- IATA: none; ICAO: none; FAA LID: 61R;

Summary
- Airport type: Public
- Owner: Newton County
- Serves: Newton, Texas
- Elevation AMSL: 322 ft / 98 m
- Coordinates: 30°53′03″N 093°44′33″W﻿ / ﻿30.88417°N 93.74250°W

Map
- Newton Municipal Airport Location of airport in Texas

Runways
| Direction | Length |  | Surface |
| ft | m |
| 14/32 | 4,000 | 1,219 | Asphalt |

Statistics (2008)
- Aircraft operations: 600
- Based aircraft: 4
- Source: Federal Aviation Administration

= Newton Municipal Airport (Texas) =

Newton Municipal Airport is a county-owned, public-use airport located three nautical miles (6 km) northeast of the central business district of Newton, a city in Newton County, Texas, United States.

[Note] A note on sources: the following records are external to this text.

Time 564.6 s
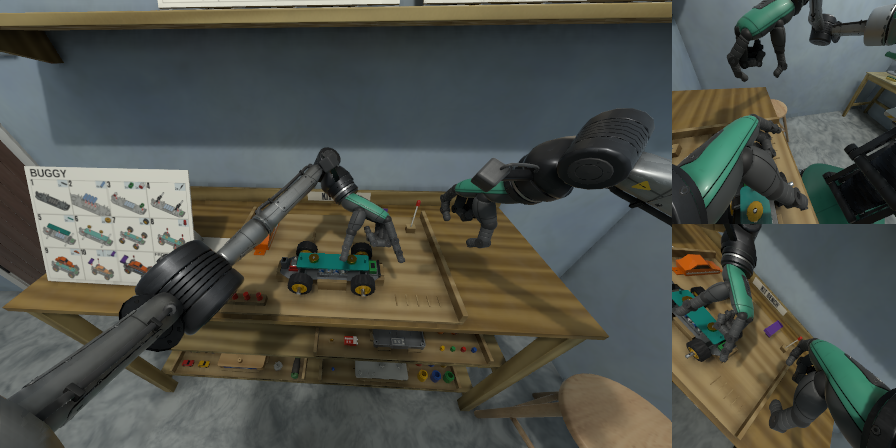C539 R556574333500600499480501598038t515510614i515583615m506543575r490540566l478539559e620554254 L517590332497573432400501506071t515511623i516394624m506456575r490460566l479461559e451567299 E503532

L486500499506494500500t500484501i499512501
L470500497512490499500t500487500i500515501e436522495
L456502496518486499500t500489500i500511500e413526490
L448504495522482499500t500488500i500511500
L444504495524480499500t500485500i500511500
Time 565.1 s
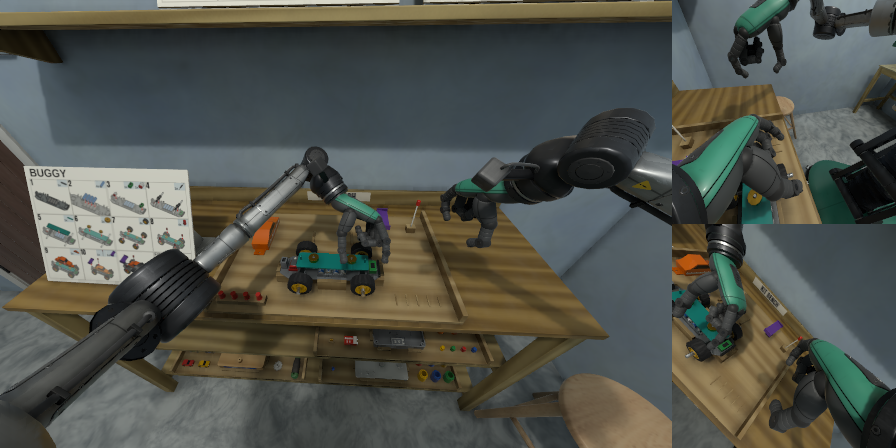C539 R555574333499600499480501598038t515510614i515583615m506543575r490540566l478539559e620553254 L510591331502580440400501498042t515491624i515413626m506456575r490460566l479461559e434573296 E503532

== Facilities and aircraft ==
Newton Municipal Airport covers an area of 92 acres (37 ha) at an elevation of 322 feet (98 m) above mean sea level. It has one runway designated 14/32 with an asphalt surface measuring 4,000 by 60 feet (1,219 x 18 m).

For the 12-month period ending September 26, 2008, the airport had 600 general aviation aircraft operations, an average of 50 per month. At that time there were four aircraft based at this airport: 50% single-engine and 50% ultralight.